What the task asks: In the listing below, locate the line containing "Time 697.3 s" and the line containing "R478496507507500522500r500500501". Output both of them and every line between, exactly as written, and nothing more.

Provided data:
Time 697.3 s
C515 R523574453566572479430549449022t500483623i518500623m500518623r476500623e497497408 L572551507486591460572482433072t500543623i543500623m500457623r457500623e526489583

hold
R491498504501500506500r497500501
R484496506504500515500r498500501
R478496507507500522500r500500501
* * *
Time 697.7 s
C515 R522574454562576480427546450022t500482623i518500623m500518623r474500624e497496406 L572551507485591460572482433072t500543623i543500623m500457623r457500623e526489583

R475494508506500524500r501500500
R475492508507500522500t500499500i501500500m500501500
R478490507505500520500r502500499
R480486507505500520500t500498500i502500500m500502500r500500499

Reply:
Time 697.3 s
C515 R523574453566572479430549449022t500483623i518500623m500518623r476500623e497497408 L572551507486591460572482433072t500543623i543500623m500457623r457500623e526489583

hold
R491498504501500506500r497500501
R484496506504500515500r498500501
R478496507507500522500r500500501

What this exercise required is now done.